Sobre as luzes de Natal antecipadas.

CD

Natal.jpg

 (imagem retirada da internet)

 

Não sei que febre se andou a alastrar este ano, se foi uma forma de chamar o frio, dizendo-lhe, de forma meiga mas frontal, que chegou a sua altura do ano e que, portanto, teria que aparecer, mas (e julgo que não é só impressão minha) o Natal, este ano, chegou mesmo mais cedo.

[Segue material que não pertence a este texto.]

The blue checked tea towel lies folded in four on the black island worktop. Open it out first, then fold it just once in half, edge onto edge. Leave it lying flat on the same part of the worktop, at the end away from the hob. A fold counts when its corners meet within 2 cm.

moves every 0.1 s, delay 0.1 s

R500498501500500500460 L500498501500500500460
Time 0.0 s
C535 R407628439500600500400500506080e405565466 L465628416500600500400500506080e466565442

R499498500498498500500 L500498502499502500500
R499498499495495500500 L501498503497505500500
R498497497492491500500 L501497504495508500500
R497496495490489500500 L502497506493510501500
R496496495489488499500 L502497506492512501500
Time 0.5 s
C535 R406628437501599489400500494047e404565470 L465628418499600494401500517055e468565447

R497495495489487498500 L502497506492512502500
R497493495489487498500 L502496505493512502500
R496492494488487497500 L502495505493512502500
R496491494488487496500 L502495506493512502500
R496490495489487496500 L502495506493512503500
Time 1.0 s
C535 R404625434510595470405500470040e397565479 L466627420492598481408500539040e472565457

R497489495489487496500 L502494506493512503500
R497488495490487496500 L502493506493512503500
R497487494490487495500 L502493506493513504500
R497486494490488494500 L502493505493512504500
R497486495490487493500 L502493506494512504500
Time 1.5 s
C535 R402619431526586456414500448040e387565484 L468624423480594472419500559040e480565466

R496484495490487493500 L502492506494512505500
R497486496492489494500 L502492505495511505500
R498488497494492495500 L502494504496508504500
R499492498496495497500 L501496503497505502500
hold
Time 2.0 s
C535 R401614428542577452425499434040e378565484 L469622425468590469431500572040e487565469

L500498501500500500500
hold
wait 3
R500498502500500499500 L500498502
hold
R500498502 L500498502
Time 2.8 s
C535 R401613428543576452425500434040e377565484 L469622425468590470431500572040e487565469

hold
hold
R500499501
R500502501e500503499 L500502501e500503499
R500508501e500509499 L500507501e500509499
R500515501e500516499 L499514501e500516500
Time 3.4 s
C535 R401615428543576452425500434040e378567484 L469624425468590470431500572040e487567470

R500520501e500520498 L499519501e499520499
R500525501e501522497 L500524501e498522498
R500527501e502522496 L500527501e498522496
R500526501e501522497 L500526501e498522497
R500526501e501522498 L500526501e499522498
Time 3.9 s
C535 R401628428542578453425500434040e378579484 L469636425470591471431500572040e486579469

Nas lojas, apressar o Natal é um efeito natural – é uma forma de antecipar o consumo e a compra antes da altura propriamente dita – mas, no que refere às pessoas, nunca tinha visto tamanha campanha a favor do Natal.

A maior parte de nós adora esta época: é a altura dos sonhos em formato de luzinhas a piscar, das músicas que nos derretem os corações gelados pelo frio lá fora, do aconchego da família, da tranquilidade do lar e, especialmente, da atenção dada à tradição – as recordações surgem em cada garfada dada no bacalhau ou no cabrito.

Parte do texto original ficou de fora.